On raconte qu’elle ignorait que l’homme était marié — qu’elle ignorait que l’homme l’était à une reine, puisqu’il était Roi. On raconte que c’est son père qui lui apprit cela, la nature du corps aimé, et puisqu’il était corps glorieux du Roi et corps désiré du corps lui-même à qui elle s’était vouée, dans l’ignorance qu’il fût le corps de tous, et le corps d’une Autre, reine des hommes aussi bien d’elle ; qu’elle resta sans réponse, mais peut-être pas sans larme. On dit que le Roi qui apprit d’elle ce qu’elle avait appris (qu’il était Roi et époux) lui promit de l’épouser, elle, et d’en faire sa Reine, elle seule.

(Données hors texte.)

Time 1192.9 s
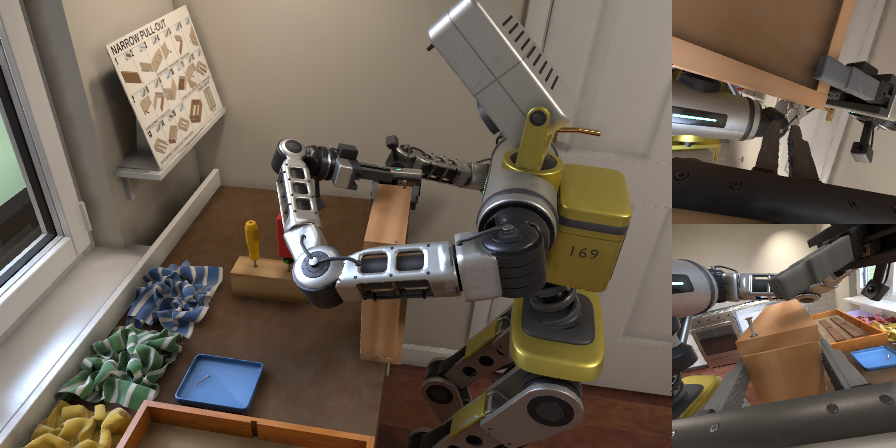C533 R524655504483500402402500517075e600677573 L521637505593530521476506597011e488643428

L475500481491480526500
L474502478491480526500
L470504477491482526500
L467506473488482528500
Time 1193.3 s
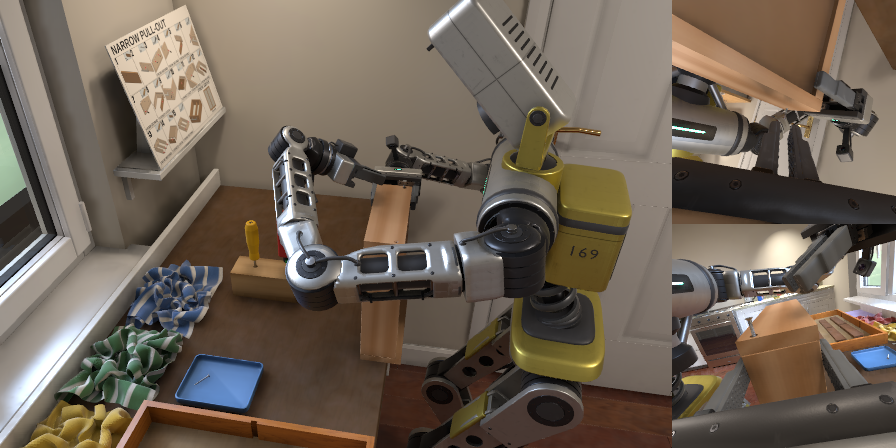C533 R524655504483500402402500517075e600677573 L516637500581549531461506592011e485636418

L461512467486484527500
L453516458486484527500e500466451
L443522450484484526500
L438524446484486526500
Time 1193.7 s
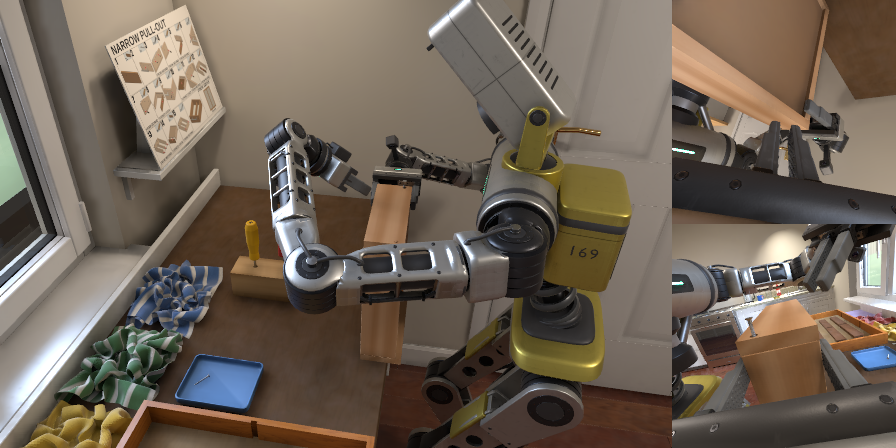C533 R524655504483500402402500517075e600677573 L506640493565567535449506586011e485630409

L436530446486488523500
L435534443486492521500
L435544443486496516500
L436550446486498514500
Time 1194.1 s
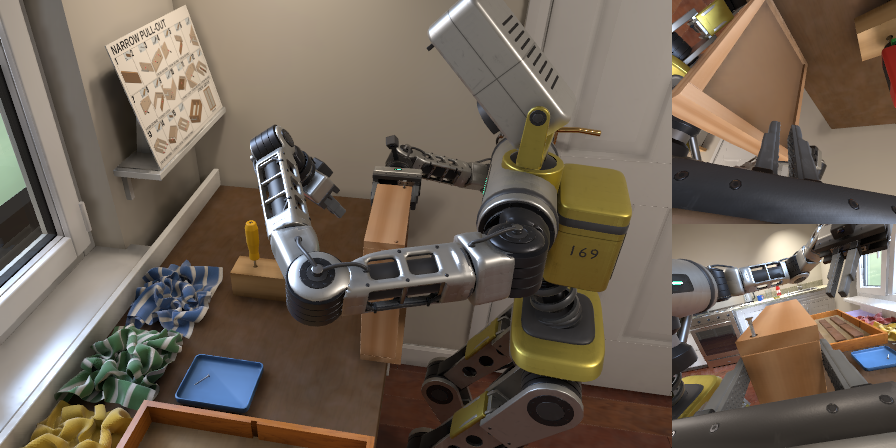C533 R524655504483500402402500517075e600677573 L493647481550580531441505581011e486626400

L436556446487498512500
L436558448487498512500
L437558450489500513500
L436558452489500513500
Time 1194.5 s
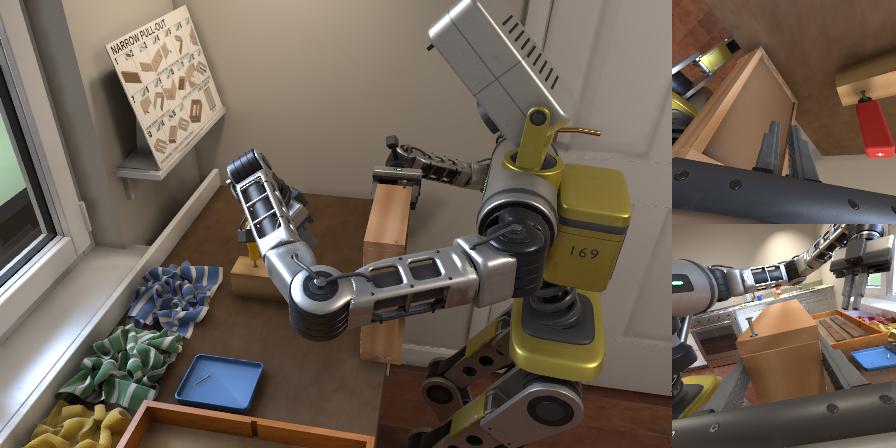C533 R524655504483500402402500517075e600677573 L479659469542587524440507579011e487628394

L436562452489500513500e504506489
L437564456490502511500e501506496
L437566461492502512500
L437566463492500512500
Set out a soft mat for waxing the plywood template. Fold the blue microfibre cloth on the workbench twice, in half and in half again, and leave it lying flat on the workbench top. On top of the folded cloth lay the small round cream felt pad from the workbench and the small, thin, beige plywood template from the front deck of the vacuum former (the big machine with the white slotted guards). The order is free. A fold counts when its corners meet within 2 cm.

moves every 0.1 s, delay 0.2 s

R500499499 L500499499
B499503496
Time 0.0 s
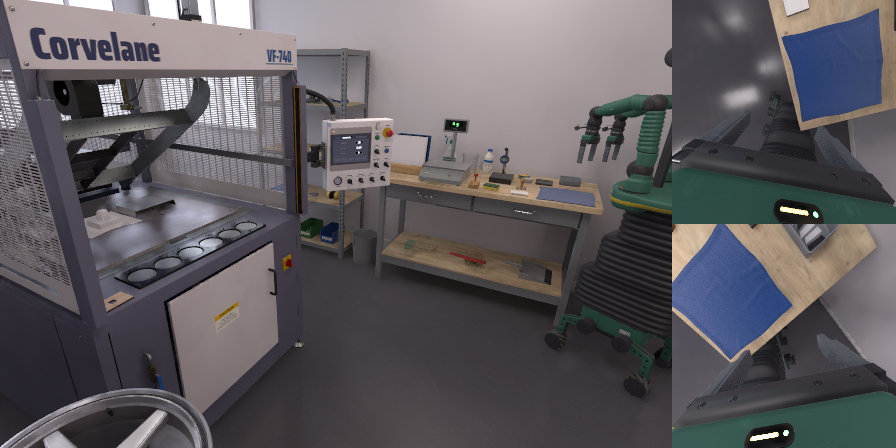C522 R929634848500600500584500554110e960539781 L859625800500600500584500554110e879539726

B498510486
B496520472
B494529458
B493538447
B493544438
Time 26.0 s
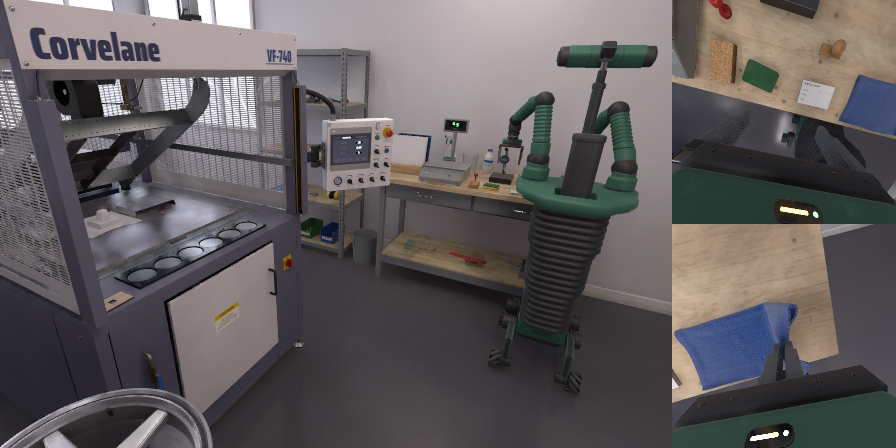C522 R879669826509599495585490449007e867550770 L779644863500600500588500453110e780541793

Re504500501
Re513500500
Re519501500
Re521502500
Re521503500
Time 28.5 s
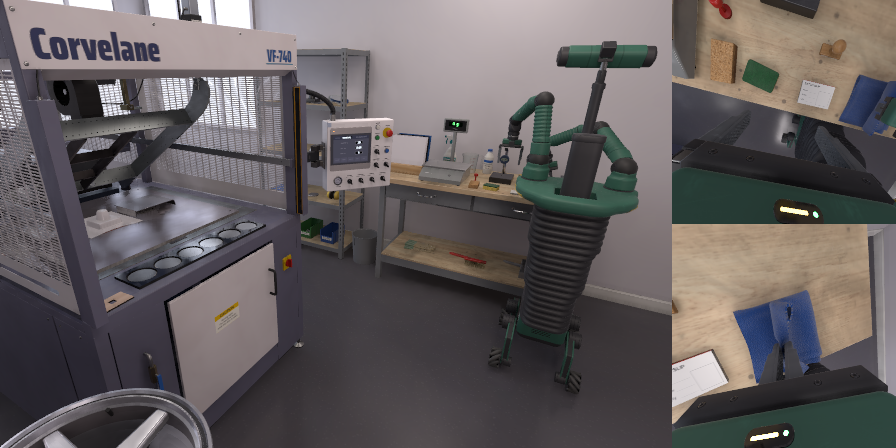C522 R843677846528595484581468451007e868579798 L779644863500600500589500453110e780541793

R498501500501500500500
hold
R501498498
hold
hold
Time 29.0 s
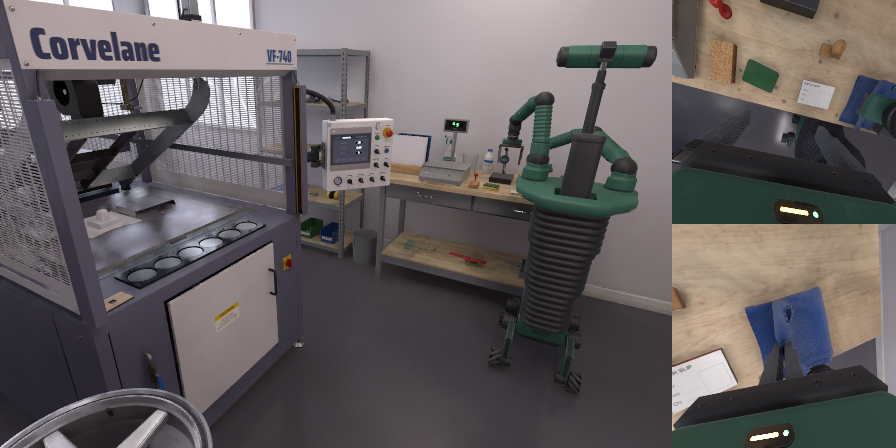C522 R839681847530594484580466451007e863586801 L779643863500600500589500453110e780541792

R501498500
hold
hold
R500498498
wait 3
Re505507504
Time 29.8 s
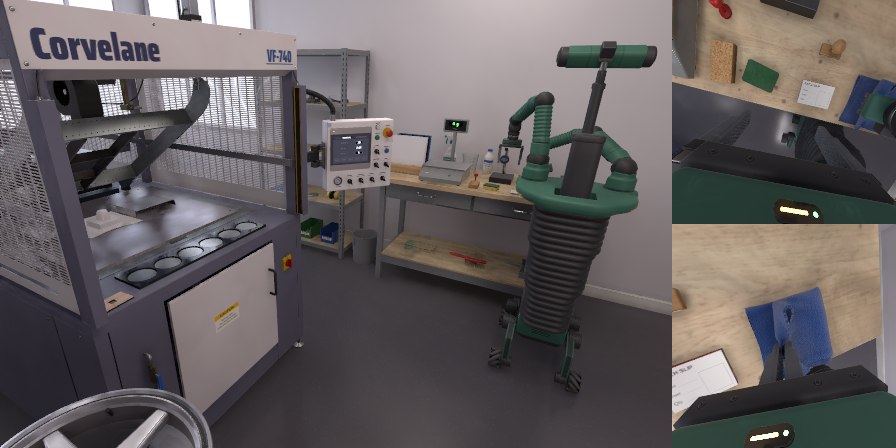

On sait bien qu’il n’en fit rien.

On dit que la Reine, la véritable et première, l’apprit aussi, et la chassa du château, du royaume, de tout enfin, puisqu’elle envoya deux hommes pour la tuer et qu’au moins un d’entre eux y parvient, puisqu’elle mourut en chemin.

On raconte tant de choses.

On dit qu’elle s’appelait Rosemonde et c’est déjà un poème, la belle, dans son pays, fair Rosamund, et dans l’opéra qui la chante : Rosmonda d’Inghilterra, puisque c’est son pays, et qu’il faut bien le chanter d’une langue qui soit la plus étrangère.

On ne dit pas, cependant, ce qu’elle regardait par la fenêtre, à l’aube ; on ne raconte jamais son regard et ce qui passait devant ses yeux pour traverser le pont, ce qui au loin s’éloignait.